Typical parsing tools may include:
SimpleDirectoryReaderfrom LlamaIndex for text, Markdown, PDF, CSV, and other document formats- OCR for scanned images or screenshots
- Image captioning models for visual content
- Speech-to-text models for audio
- Video frame extraction plus captioning/transcription for video
The output of parsing should be normalized text with useful metadata, for example:
{
"source": "data/raw/markdown/german_vegan_food_guide.md",
"modality": "markdown",
"language": "en",
"topic": "German vegan food",
"text": "Kartoffelsalat is a common German dish that can be made vegan..."
}Large documents are split into smaller chunks before embedding. Good chunks should be:
- Small enough to retrieve precisely
- Large enough to preserve meaning
- Stored with source metadata
- Overlapped slightly to avoid losing context across boundaries
Example chunking settings:
chunk_size = 512
chunk_overlap = 50
Each chunk is converted into a numerical vector using an embedding model. These vectors allow semantic search, so the system can retrieve relevant content even when the user asks in different words or a different language.
Example:
Question: Was sind typische deutsche Gerichte?

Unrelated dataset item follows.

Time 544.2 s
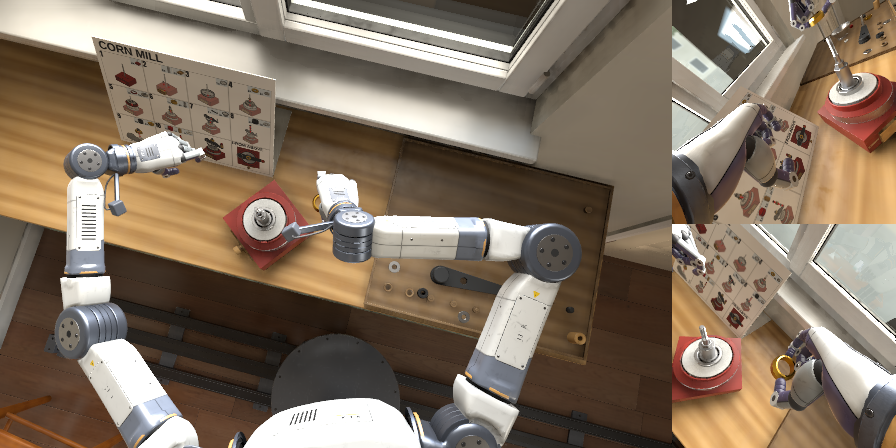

Retrieved chunk: German dishes include Kartoffelsalat, Sauerkraut, Bratwurst, Schnitzel, and regional stews...
The vector database stores:
- Chunk text
- Embeddings
- Metadata
- Source paths
- Optional language and modality tags
The data/vector_store/ folder is included as a placeholder. Generated vector database files are usually ignored from Git because they can become large and environment-specific.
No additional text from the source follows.